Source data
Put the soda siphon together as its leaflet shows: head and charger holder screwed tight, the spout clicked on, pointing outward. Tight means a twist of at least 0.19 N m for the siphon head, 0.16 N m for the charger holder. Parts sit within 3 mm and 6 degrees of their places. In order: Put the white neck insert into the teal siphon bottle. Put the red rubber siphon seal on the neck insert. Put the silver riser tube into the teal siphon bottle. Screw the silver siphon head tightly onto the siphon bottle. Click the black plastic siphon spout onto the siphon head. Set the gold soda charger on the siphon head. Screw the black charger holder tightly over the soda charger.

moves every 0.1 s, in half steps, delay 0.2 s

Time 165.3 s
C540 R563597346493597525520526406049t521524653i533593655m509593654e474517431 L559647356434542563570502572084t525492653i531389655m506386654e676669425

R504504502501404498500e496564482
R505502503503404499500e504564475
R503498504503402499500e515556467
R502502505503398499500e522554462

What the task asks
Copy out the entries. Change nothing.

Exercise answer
Put the soda siphon together as its leaflet shows: head and charger holder screwed tight, the spout clicked on, pointing outward. Tight means a twist of at least 0.19 N m for the siphon head, 0.16 N m for the charger holder. Parts sit within 3 mm and 6 degrees of their places. In order: Put the white neck insert into the teal siphon bottle. Put the red rubber siphon seal on the neck insert. Put the silver riser tube into the teal siphon bottle. Screw the silver siphon head tightly onto the siphon bottle. Click the black plastic siphon spout onto the siphon head. Set the gold soda charger on the siphon head. Screw the black charger holder tightly over the soda charger.

moves every 0.1 s, in half steps, delay 0.2 s

Time 165.3 s
C540 R563597346493597525520526406049t521524653i533593655m509593654e474517431 L559647356434542563570502572084t525492653i531389655m506386654e676669425

R504504502501404498500e496564482
R505502503503404499500e504564475
R503498504503402499500e515556467
R502502505503398499500e522554462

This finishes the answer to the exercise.